Cabe esclarecer que, ao contrário do que alardeiam os meios de comunicação burgueses, essa dívida pública, como todas as dívidas dos demais países, foram contraídas em virtude de socorro ao sistema financeiro e ao pagamento de altos juros aos detentores dos títulos públicos. O capital financeiro, detentor desses títulos, está pressionando o governo grego, via a “troica” –, ou seja, os inspetores do Banco Central Europeu, do FMI e da Comissão Europeia –, a encontrar recursos para continuar a sugá-los para a burguesia.
Exigências do capital
Como o Estado grego não tem mais condições de arcar com essas despesas, os representantes do grande capital exigem: privatizações – da rádio estatal, do aeroporto de Atenas e a quebra do monopólio estatal do jogo através da venda das loterias –, ajuste fiscal, aumento da tributação sobre a população, corte de salários e corte dos direitos sociais.
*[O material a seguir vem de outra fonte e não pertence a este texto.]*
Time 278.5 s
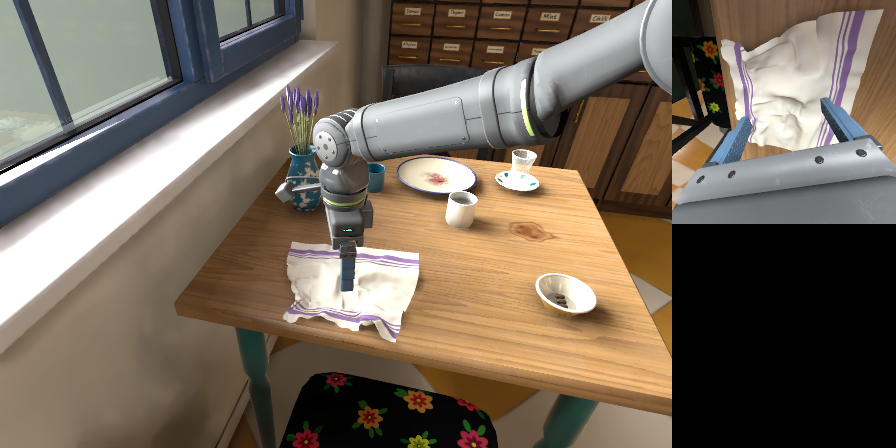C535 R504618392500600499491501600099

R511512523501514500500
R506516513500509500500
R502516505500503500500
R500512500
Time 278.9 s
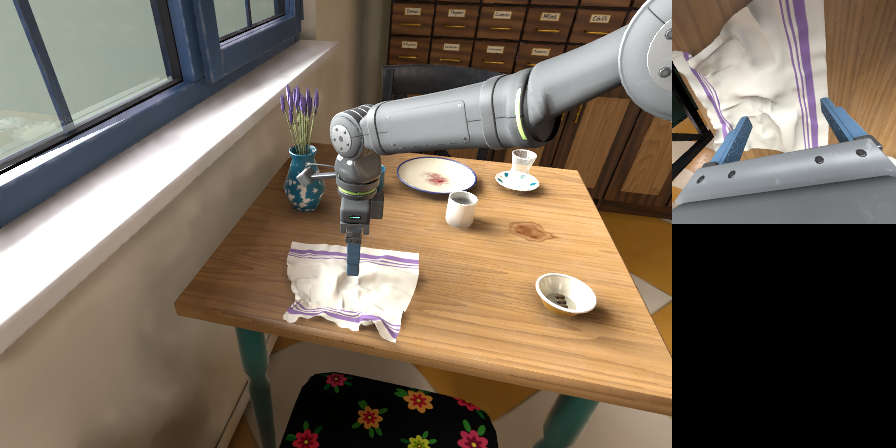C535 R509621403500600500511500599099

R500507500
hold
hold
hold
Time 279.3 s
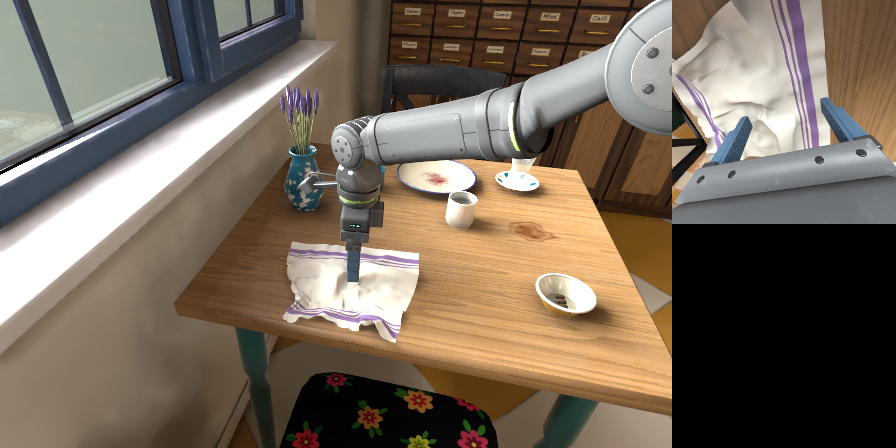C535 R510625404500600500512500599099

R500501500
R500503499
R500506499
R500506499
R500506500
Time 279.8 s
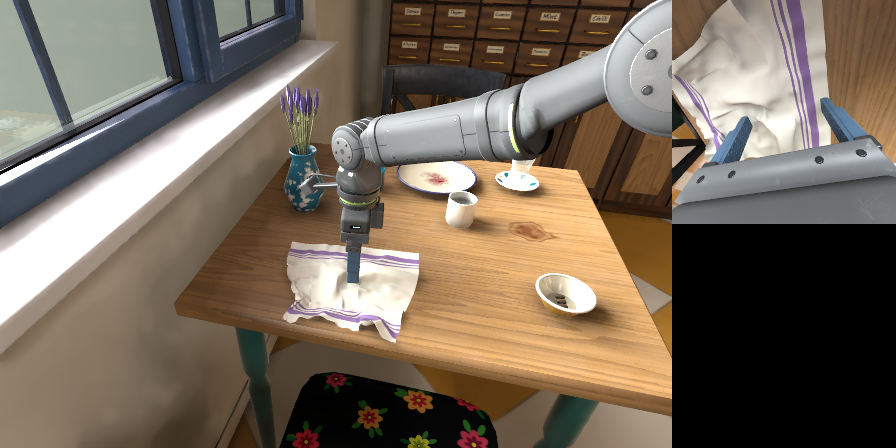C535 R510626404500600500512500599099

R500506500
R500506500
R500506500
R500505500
Se não bastasse esse brutal pacote, a “troica” exige que todas essas medidas sejam efetuadas e controladas por agências externas.
A partir desses dados, podemos perceber que a economia grega é periférica dentro do sistema capitalista, o que faz da Grécia o elo fraco da corrente. A burguesia que controla a zona do euro não vê mais importância na Grécia, por isso, utiliza-se de ações tão violentas como forma de testar, política e ideologicamente, seu projeto, que é de construção de um novo ciclo do capital para ampliar a sua acumulação. Todavia, as contradições objetivas estão dadas pelo quadro de crise sistêmica que se estabeleceu no processo grego. Mas, o mais importante é percebermos que as condições subjetivas estão em franco processo de consolidação.
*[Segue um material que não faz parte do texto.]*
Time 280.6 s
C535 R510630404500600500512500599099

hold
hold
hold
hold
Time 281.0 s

Há vários meses os gregos estão nas ruas para impedir os pacotes do governo. Fizeram comícios, lutaram com pedras nas mãos nas barricadas por toda Atenas, cercaram o parlamento, paralisaram os transportes, fecharam o comércio, fizeram greves e tudo isso com uma grande presença de trabalhadores.
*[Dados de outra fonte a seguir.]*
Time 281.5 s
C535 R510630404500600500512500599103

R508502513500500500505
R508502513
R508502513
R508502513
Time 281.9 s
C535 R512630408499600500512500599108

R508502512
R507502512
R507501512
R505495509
Chegou o momento de dar o salto de qualidade na luta política. O bloco histórico dos trabalhadores demonstra força e organização. A questão central é levantar bandeiras que captem as contradições da relação capital-trabalho.
Ensaio
Essas bandeiras devem estar centradas na moratória da dívida, na saída da Grécia da zona do euro, no retorno ao dracma (antiga moeda) – com sua consequente desvalorização cambial –, estatização do turismo, da logística e do sistema financeiro, e a tributação da marinha mercante. Galvanizada por tais bandeiras, a questão imediata é levantar a justa palavra de ordem: todo poder aos trabalhadores em luta.
Os trabalhadores gregos fizeram o seu ensaio geral; os ecos do padrão histórico da revolução proletária ressoam por todas as ruas da Grécia carregados pelos turbilhões humanos nas grandes manifestações. A luta chegou a um impasse. Ou a vanguarda e seu bloco histórico se utilizam da perspectiva clássica e assumem a luta pelo poder, ou essas batalhas que ocorrem hoje em toda a Grécia não encontrarão uma perspectiva real de saída, levando os trabalhadores derrotados de volta para suas casas.
As bandeiras são concretas, está faltando a ação da vanguarda para lançar a palavra de ordem: todo poder aos trabalhadores em luta!